Solution-focused therapists see the therapeutic change process radically differently. SFBT posits that a therapist can help clients resolve their problems without identifying the details or source problem and completely avoids exploring the details and context of the problem. SFBT believes that an assessment of the problem is entirely unnecessary. Focusing on the problem actually may serve to shift the client away from the solution. This is because SFBT fundamentally believes that the nature of the solution can be completely different from the problem. So instead, SFBT focuses on building solutions by conceptualizing a preferred future with clients. SFBT is all about finding alternatives to the problem, not identifying and eliminating the problem.
SFBT is strengths-based and supports clients' self-determination. Using the client's language, SFBT uses the client's perspective and fosters cooperation. The focus on the strengths and resources of clients is a factor in why some social workers choose SFBT.

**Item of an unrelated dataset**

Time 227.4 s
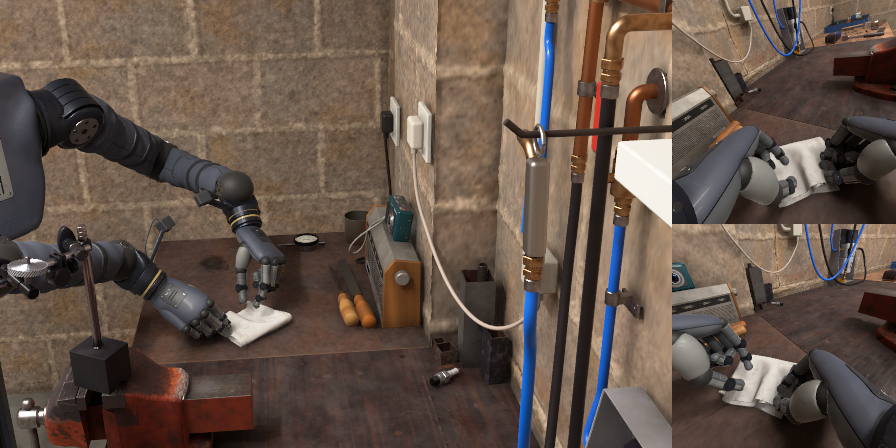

SFBT is designed to help people change their lives in the fastest way possible. By finding and amplifying exceptions, change is efficient and effective. Treatment usually lasts less than six sessions, and it can work in about two sessions. Its brevity and its flexibility have made SFBT the choice of intervention for many health care settings. Interventions in a medical setting many times need to be brief. Agencies also choose SFBT because its efficiency translates into monetary savings.
Schema Therapy is an innovative psychotherapy developed by Dr. Jeffrey Young for personality disorders and other so called “treatment resistent” psychological disorders. Schema Therapy is an integrative therapy which includes elements of cognitive, behavioural, gestalt and object relations therapy in one unified systematic approach to treatment.

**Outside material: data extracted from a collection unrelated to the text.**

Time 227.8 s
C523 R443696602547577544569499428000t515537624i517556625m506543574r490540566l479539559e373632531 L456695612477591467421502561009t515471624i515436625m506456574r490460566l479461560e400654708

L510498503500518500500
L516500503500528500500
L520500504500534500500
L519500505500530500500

An Early Maladaptive Schema is defined as a stable and enduring theme which develops during childhood and/or adolescence and are elaborated throughout ones lifetime. Schemas are deep unconditional beliefs about oneself, one’s relationship to others and one’s relationship to the wider environment; it is the unconditional nature of these beliefs that distinguishes them from ordinary cognitive distortions found in traditional Cognitive Therapy.

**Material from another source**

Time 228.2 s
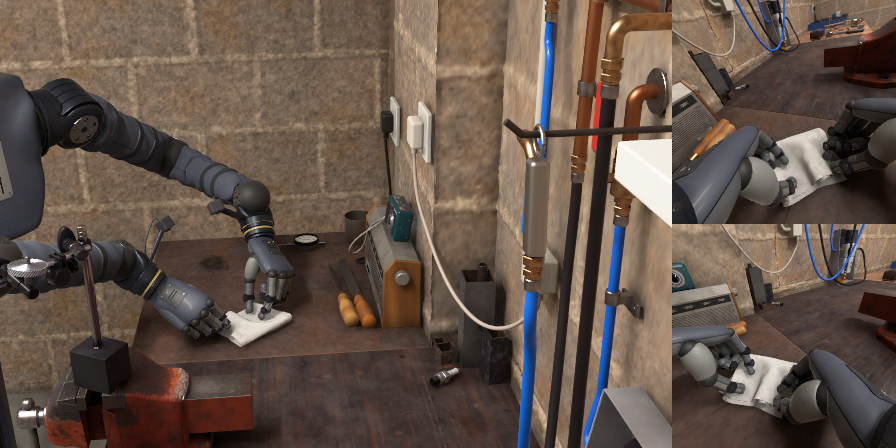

The main types of clinical interventions used in Schema Therapy are divided into four groups: Interpersonal, Cognitive, Emotion Focused and Behavioural. Schema Therapy is a moderate to long-term therapy.
Motivational interviewing is a way of encouraging you to make changes in your life, without being judgemental or telling you what to do. It is often used help people who are trying to cut down their drug, alcohol, smoking or gambling habits.
Eye Movement Desensitisation Reprocessing (EMDR)
During EMDR therapy sessions, you relive traumatic or triggering experiences in brief doses while the therapist directs your eye movements. EMDR is thought to be effective because recalling distressing events is often less emotionally upsetting when your attention is diverted.